Refleti e lhe falei:

– Talvez a senhora esteja esquecida de que um dia eu e alguns amigos (liderados pelo Celso Nepomucen ) andamos lhe roubando duas galinhas, quando a senhora morava lá no "Lajedo Grande.

A minha amiga riu:

– Ora, menino! Que conversa mais tola. Eu nem me lembro mais disso.

Insisti em que ela deveria se lembrar. Tanto que, dizia não mais se lembrar. Isso a fez ficar em silêncio. Depois lhe disse que as tais galinhas haviam servido para um "pic-nic" que havíamos feito num certo final de semana, no qual Zé Lemos havia perdido o ponto de cozimento do arroz fazendo-o virar papa. Coisa que quase lhe valeu umas "piabadas" de todos nós.

"Dona" Concebida relutou em se deixar fotografar. O seu olhar revelava certa tristeza e me fixava com avidez. Os cabelos enbranquecidos contrastavam com a escuridão da sua pele, agora enrugada. Mas alguma coisa muito linda havia pousado na sua fisionomia, plena de candura. Depois, lhe sobreveio certa impaciência. A catarata (vi de perto) embranquecera os seus olhos diminuindo-lhes a transparência.

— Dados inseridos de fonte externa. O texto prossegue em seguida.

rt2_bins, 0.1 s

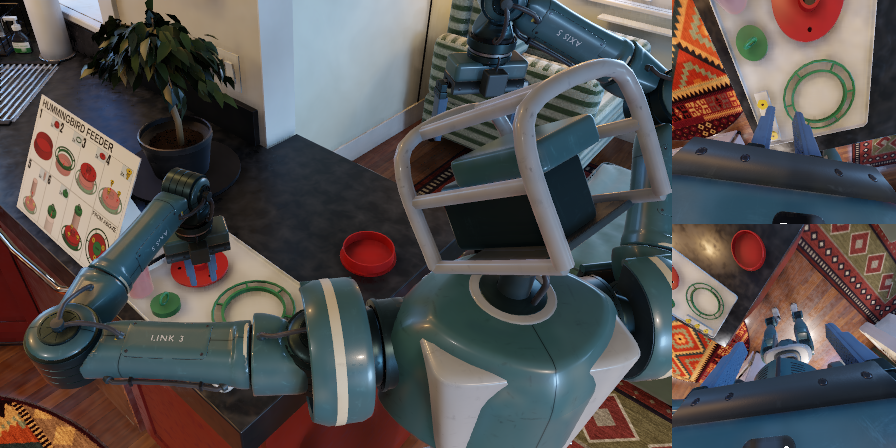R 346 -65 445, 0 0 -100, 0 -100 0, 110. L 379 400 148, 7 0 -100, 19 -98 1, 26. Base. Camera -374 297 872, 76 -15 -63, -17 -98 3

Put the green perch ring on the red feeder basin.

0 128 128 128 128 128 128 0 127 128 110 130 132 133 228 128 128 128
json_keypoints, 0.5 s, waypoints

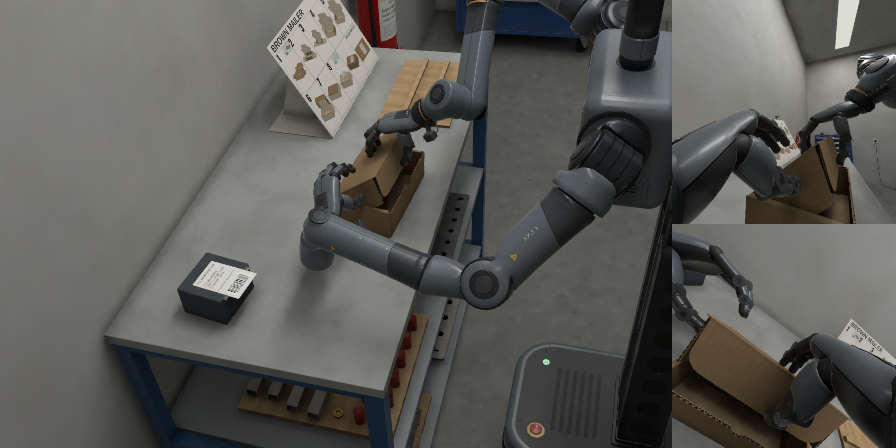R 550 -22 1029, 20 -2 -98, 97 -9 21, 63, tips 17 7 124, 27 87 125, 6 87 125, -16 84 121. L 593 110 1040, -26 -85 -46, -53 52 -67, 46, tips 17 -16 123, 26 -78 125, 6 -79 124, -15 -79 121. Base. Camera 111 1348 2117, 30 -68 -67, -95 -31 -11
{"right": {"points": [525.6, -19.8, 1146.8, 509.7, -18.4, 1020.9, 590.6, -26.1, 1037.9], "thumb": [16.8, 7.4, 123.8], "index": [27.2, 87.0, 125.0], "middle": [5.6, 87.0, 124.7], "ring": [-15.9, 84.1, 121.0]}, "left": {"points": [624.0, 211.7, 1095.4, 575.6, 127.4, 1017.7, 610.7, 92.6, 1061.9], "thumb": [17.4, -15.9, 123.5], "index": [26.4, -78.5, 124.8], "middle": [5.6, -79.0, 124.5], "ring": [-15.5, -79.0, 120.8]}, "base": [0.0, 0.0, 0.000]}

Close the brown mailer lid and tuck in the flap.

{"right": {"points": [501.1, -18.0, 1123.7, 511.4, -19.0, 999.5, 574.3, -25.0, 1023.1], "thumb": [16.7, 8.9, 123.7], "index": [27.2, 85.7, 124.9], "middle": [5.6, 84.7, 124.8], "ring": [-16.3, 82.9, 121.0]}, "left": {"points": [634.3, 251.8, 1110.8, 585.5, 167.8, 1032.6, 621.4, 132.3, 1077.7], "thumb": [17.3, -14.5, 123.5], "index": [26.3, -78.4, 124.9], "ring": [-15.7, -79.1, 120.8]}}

Um cálculo com juros e correções me fez ver, melancolicamente, que num país inflacionário como o nosso eu não poderia pagar a conta. Contentei-me em lhe dar certa quantia (considerada razoável e complementada por uma das minhas filhas) como recompensa.

Ela riu e me disse:

– Como pagamento não aceito.

Optei por tornar aquilo uma lembrança e ela aceitou. Despedimo-nos, entre risos. Do Rio de Janeiro enviei as fotografias para que o meu amigo Juca Silva os colocasse numa moldura e presenteasse a minha velha amiga, que morreu pouco depois.